MyType!(import("definition.txt")) foo;

enum foo = ctfeFunction();

MyType!foo test;


I've never had a huge problem with this in practice, but I've never had a huge problem with big names in practice at all either. I can imagine both though.

(what bothers me more than the mangle actually is the compiler error messages showing all those strings. Gross. I'd like to see XML error messages to make displaying them easier. But that's a separate topic.)

> The original mangling discussion started from the need to either fix a mangling problem or officially discourage Voldemort types.


Yes, indeed, that's probably the bigger problem.

> * Retains current ability to access D symbols from C (in contrast to ideas that would use characters like '$' or '?')

$ is actually a valid identifier character in C (and quite a few other languages). You can use it in the linker as well as in C source code.

On Thursday, 31 March 2016 at 20:40:03 UTC, Adam D. Ruppe wrote:
> meh, if it is allowed, it is going to happen. Why make it worse when there's so little cost in making it better?

Define "little cost". Whatever compression algorithm chosen will need support added to any/all tools that want to demangle D. GDB and LLDB currently link to liblzma (on my system, at least. Configurations may vary). nm and objdump don't link to any compression lib. Good luck convincing binutils to add compression dependencies like that for D when they don't need them any other mangling schemes.

And no, ddemangle isn't a solution here, as then all those projects would need to be able to refer to it, and the best way for them to do that is to bundle it. Since ddemangle is written in D, that would mean binutils would suddenly depend on having a working D compiler. That won't happen in the next decade.

Also, any D code that uses core.demangle for any reason would suddenly depend on that compression library.

I'm not even fully convinced that my bootstring idea is low enough cost, and it's fairly simple, fast, and memory efficient compared to any compression algorithm.

> I often don't actually modify the string at all and by putting the string as a template argument, it enables a kind of compile-time memoization like I talked about here a short while ago: http://stackoverflow.com/a/36251271/1457000
>
> The string may be exceedingly if imported from a file or generated externally and cached:
>
> MyType!(import("definition.txt")) foo;
>
> enum foo = ctfeFunction();
>
> MyType!foo test;

Just assigning to an enum gets you memoization (tested on LDC w/ DFE 2.68.2).
I don't see how the template factors into this.

Now, yes, if you call the function directly multiple times assigning to different enums, it won't memoize those. And it doesn't work lazily how the SO question asked for, but this does:

enum lazily(string name: "foo") = ctfeFunction();

If you don't refer to lazily!"foo", ctfeFunction() never gets called. If you do, it gets called once, regardless of how many times you use lazily!"foo".

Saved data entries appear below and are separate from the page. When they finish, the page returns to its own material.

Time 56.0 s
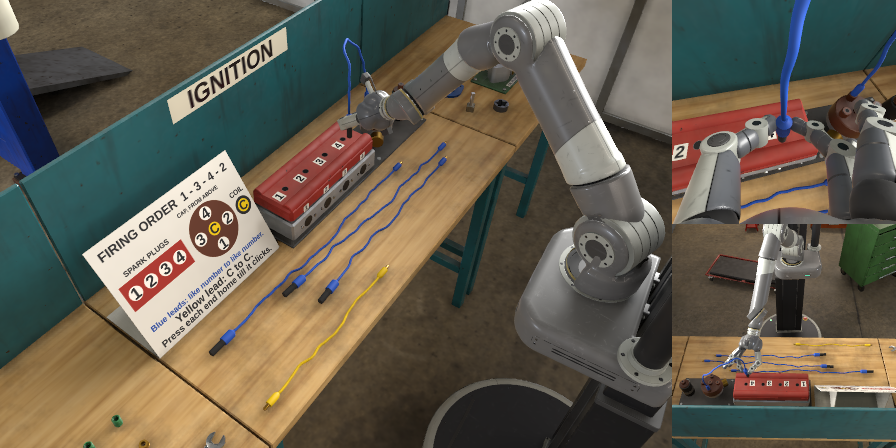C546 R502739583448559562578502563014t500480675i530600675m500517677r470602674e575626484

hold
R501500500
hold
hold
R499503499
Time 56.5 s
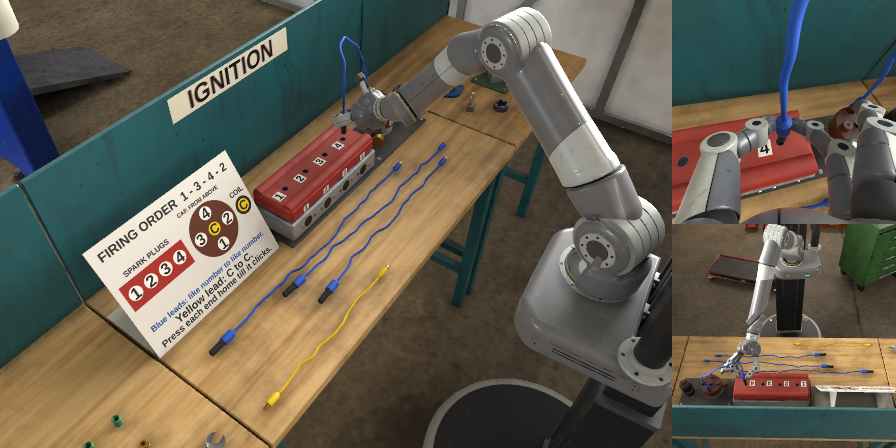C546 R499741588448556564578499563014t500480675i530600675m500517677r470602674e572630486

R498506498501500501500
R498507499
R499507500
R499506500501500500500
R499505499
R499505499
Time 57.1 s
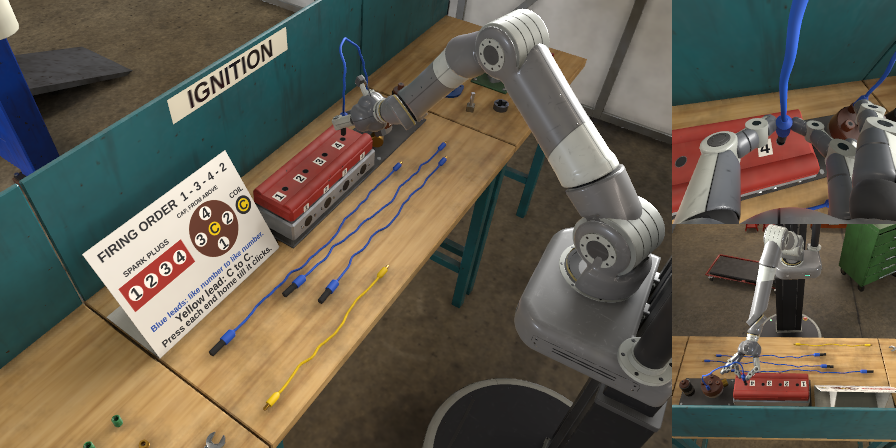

That gives you lazy memoization of any CTFEable function without ever needing the function parameters to become template parameters.

I'm not sure what MyType is, but that looks like a prime candidate for my previous post's mixin examples. If not, you could use "definition.txt" as its parameter, and have it import() as an implementation detail.

> $ is actually a valid identifier character in C

Nope. $ as an identifier character is a commonly supported extension, but code that uses it doesn't compile with `clang -std=c11 -Werror -pedantic`.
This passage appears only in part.